A major innovation in InceptionTime is the integration of residual connections every third Inception Module, an idea borrowed from ResNet architectures. These residual shortcuts alleviate the problem of vanishing gradients, a common issue in training deep neural network training, by allowing the network to learn identity mappings. Specifically, each residual block adds the input of an Inception Module directly to its output, ensuring that important information is preserved and gradient flow is maintained throughout training. This not only stabilizes the learning process but also allows deeper networks without sacrificing accuracy or convergence speed.
Inclusion of residual connections also improves the network's ability to learn complex representations by facilitating gradient propagation through deeper layers. This architecture supports the learning of both low-level temporal transitions and high-level abstract patterns, improving the model's generalization across various types of time-series data. In addition, the use of global average pooling rather than flattening helps reduce overfitting by removing the need for large fully connected layers and keeping the model lightweight.
In essence, InceptionTime combines the multiscale feature extraction capability of Inception modules with the training efficiency and stability offered by residual learning. This synergy makes it a powerful and scalable architecture for time-series tasks, capable of addressing challenges such as variable sampling rates, noise, and class imbalance. As shown in Figure 2, the InceptionTime architecture embodies a carefully designed blend of structural diversity and depth, enabling it to achieve state-of-the-art results in time series classification benchmarks. Its architectural foundations form a critical stepping stone in our work, serving as the baseline upon which we propose improvements through the integration of ResNet backbones to enhance feature learning and robustness.

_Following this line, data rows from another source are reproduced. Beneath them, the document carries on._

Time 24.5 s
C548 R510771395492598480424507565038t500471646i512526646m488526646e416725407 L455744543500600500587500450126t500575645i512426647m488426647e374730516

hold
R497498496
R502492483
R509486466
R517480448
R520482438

Illustration of the inceptionTime for the TSC problem.
InceptionFCN
Building on the foundational concepts of InceptionTime, the InceptionFCN model presents a refined and modular approach to time series classification, integrating the strengths of Inception modules with FCNs.51,52 As illustrated in Figure 3, while InceptionFCN shares core structural similarities with InceptionTime, it introduces a novel dual-branch architecture that explicitly separates the model into two synergistic components: the Inception module and the Shortcut Module.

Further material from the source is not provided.